GPU L2 Cache Persistence
Introduction
On the GPU we have L2
cache as one part of Memory Hierarchy
. L2
is shared by all Streaming Multiprocessors
and can be leveraged to perform data sharing between warps. From Ampere
on the L2
cache can be also used in following way: Assume we have certain part of input data that is accessed frequently. On NVIDIA this type of data access is called persistent. The opposite of persistent is called streaming. We can reserve part of L2
cache (on the NVIDIA H100 80GB HBM3
, I performed the experiments on up to 31.25MB
of the total 50MB
of L2
memory) for the persistent data accesses.

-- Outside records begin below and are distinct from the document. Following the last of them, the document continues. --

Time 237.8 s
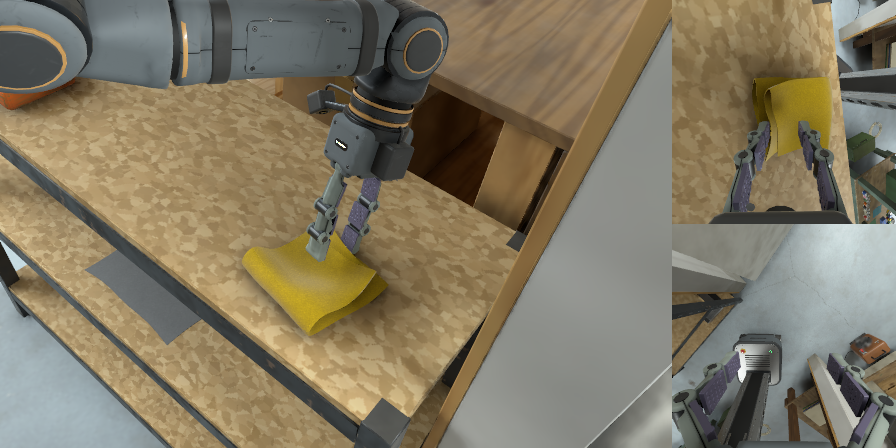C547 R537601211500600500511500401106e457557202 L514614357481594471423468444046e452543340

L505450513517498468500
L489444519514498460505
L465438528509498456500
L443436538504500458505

This can bring good performance improvements in memory bound tasks. Below I show how to implement it and perform some benchmarks.
Code
Data Reset
Data Reset is the following operation.
__global__ void data_reset_kernel(const float4 *d_in, float4 *d_out, const int n, const int m) {
int i = blockIdx.x * blockDim.x + threadIdx.x;
if (i < n/4) d_out[i] = d_in[i % (m/4)];
}
It can be interpreted as the task "repeat a periodic signal until you reach the maximum output size". We assume m << n
. It is obvious that this data access is persistent: We repeatedly access the elements in smaller array.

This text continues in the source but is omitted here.